O argumento do corpo e do futuro da mulher são coisas bem separadas. Interromper uma gravidez porque isso vai dar cabo da vida de uma mãe (e de um pai, às vezes), e porque isso vai significar que aquela nova pessoa que vai nascer vai ter uma vida miserável, é um argumento mais que legítimo e que só por si valida a legalização. Mas dizer que tem a ver com a barriga da mulher, ou com o controlo do corpo é uma coisa diferente. A sociedade exerce influência sobre todos, definindo o que é aceitável ou não. E o que me incomoda não é que isto aconteça, o problema está no enquadramento político das influências (que hoje são, obviamente, conservadoras). A questão da barriga é sancionada socialmente, assim como o suícidio ou a eutanásia. Pode-se discutir a legitimidade dessas sanções, mas no caso do aborto não creio que faça sentido. A mulher não é livre de fazer o que quiser com o feto só porque é o seu corpo. Até porque o feto não é só dela. Não há necessidade de cair em extremismos liberais para justificar politicamente o aborto.

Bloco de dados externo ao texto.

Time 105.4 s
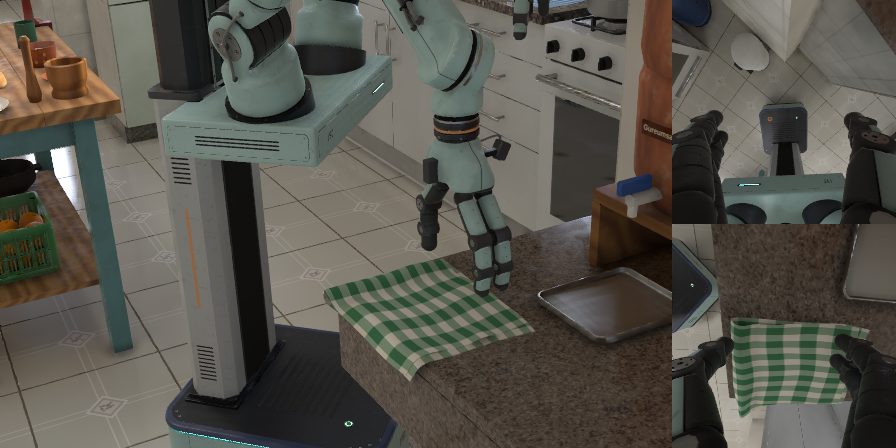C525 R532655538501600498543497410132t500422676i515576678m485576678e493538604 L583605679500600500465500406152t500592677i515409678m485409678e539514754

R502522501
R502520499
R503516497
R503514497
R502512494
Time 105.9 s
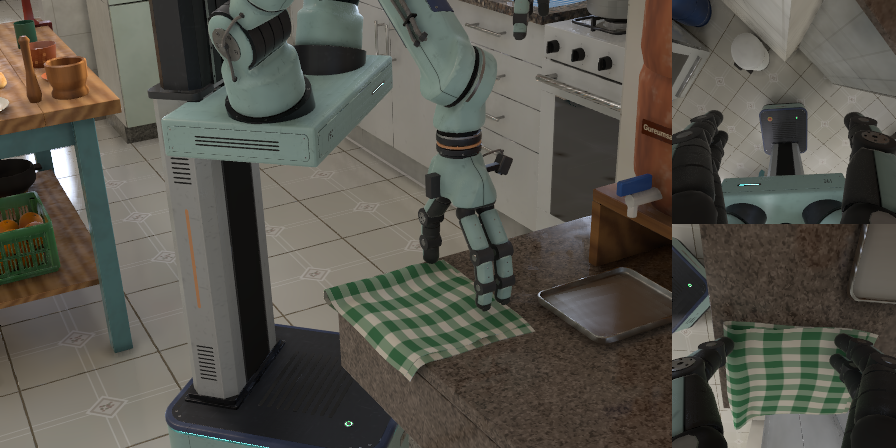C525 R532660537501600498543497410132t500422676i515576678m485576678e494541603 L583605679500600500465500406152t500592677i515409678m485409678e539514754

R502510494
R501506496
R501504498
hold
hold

E quanto à razão do vazio da barriga ser do governo, enquanto comunista que defende a necessidade do socialismo acho que o Estado deve ter uma forte intervenção na sociedade, e deve mesmo sobrepôr-se ao indivíduo em muitas situações. E, noutro contexto político, esta discussão (do aborto) podia ter contornos diferentes.
 
O direito ao aborto vai para alem da questao da vida da mulher ou do ser que esta para nascer. A mulher tem direito a abortar nao so quando a "gravidez vai dar cabo da vida de uma mae" ou se a "pessoa que vai nascer vai ter uma vida miseravel", mas tambem quando pura e simplesmente nao quer ter um filho.

Defendo o aborto na sua totalidade, sob quaisquer condicoes, se e' isso que a mulher quer (seja por razoes de vida, corpo, o que for).

Dizer sim ao aborto se isto ou aquilo, mas nao se aquele ou acolotro nao chega. As mulheres nao sao parideiras. Tem direito 'a escolha e essa escolha so delas depende.